UnitedHealth Group, the largest provider of Medicare Advantage plans in the U.S., is reportedly under a criminal investigation by the Department of Justice (DOJ) for potential Medicare fraud, according to anonymous sources cited by The Wall Street Journal.

The investigation, led by the DOJ's health care fraud unit, has reportedly been ongoing since at least last summer. UnitedHealth has stated that it has not received any official notification of an investigation and maintains the integrity of its Medicare Advantage program.

The inquiry adds to multiple existing government investigations into UnitedHealth, including potential antitrust issues and a civil probe into its Medicare billing practices. The civil case, which involves allegations that UnitedHealth submitted inaccurate diagnoses for payment amounting to $2 billion, has faced judicial scrutiny with a court-appointed special master recommending dismissal due to insufficient evidence.

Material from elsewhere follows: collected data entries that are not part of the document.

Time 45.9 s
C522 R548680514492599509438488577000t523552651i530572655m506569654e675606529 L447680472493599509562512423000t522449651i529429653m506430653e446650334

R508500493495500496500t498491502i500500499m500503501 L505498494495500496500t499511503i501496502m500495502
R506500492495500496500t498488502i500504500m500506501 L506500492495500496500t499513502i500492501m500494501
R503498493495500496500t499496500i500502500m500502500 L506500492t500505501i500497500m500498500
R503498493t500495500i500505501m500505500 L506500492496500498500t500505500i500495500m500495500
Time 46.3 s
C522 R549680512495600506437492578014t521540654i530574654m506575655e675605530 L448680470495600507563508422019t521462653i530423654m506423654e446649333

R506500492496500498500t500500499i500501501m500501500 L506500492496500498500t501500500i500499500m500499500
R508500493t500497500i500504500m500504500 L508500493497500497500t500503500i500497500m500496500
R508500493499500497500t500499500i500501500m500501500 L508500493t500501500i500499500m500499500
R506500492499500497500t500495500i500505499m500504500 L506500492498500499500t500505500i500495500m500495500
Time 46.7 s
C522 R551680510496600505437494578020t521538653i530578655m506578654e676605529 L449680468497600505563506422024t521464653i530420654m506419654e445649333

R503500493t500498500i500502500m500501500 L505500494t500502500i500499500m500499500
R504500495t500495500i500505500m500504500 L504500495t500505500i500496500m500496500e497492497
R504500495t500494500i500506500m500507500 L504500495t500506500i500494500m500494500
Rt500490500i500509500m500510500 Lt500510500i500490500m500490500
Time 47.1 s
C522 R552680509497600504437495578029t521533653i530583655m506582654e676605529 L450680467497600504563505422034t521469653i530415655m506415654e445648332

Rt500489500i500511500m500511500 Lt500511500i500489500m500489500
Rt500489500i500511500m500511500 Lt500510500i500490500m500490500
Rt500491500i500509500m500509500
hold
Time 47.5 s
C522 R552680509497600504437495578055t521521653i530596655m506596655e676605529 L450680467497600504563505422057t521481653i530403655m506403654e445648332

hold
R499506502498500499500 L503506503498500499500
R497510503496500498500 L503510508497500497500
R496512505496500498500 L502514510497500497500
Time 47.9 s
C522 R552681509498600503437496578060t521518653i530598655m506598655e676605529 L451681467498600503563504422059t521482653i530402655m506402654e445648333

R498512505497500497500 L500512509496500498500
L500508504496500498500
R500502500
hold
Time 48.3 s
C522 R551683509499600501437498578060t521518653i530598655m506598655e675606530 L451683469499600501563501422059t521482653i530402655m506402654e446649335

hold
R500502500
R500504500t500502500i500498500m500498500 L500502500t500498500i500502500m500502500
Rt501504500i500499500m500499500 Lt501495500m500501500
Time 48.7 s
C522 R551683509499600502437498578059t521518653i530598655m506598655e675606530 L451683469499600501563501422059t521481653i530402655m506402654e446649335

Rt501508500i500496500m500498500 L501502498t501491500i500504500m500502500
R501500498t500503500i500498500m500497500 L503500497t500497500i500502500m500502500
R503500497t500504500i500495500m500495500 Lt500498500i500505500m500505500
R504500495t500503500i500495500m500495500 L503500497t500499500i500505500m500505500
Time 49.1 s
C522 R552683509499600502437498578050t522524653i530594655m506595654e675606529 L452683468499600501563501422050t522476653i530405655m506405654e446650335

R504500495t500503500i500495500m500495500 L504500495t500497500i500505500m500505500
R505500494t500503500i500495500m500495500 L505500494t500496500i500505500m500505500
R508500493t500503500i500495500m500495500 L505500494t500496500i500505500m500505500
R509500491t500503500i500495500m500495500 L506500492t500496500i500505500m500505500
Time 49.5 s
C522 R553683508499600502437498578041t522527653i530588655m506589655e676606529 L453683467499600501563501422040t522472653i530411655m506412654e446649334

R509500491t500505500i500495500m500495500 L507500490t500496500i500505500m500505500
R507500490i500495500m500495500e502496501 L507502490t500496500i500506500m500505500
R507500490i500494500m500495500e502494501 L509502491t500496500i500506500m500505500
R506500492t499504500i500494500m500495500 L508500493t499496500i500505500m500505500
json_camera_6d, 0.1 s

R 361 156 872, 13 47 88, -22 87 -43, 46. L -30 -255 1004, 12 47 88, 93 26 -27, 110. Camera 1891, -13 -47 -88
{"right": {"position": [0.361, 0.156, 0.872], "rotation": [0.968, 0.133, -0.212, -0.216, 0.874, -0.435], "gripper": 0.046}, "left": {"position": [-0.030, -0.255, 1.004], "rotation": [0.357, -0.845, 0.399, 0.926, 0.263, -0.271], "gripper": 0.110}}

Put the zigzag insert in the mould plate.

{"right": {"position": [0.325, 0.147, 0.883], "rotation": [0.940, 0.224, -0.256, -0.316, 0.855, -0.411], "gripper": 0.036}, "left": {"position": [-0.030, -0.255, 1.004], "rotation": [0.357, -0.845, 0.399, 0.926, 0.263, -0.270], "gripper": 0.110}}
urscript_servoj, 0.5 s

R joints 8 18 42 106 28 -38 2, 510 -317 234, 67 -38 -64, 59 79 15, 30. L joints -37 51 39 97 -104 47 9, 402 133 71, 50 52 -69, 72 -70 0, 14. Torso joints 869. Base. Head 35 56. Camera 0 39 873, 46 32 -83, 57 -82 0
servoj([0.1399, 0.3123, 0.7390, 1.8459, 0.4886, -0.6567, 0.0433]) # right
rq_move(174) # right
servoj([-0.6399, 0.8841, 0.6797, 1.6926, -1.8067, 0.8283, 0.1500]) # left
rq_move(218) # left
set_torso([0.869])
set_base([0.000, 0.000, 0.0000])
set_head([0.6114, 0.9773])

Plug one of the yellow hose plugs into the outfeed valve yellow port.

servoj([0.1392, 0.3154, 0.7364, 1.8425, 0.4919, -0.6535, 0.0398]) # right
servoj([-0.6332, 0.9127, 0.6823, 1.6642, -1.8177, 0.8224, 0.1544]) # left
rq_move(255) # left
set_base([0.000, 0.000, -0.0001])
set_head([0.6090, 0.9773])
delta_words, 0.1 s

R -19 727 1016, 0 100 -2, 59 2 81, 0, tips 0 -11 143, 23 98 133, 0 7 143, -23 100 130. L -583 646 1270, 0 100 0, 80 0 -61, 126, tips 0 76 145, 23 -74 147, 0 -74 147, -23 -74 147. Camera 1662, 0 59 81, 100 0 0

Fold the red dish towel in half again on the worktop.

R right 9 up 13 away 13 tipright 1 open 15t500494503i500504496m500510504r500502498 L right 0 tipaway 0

The company's leadership has recently seen changes with CEO Andrew Witty stepping down and chairman Stephen Hemsley taking over, amid other challenges including cybersecurity incidents and rising medical costs that led to the suspension of UnitedHealth's 2025 financial outlook.

The reported DOJ probe highlights ongoing regulatory and compliance scrutiny on Medicare Advantage programs and the broader health insurer landscape. While the exact nature of any potential criminal allegations remains unclear, the case underscores the complex oversight environment insurers face regarding government reimbursement programs and billing practices.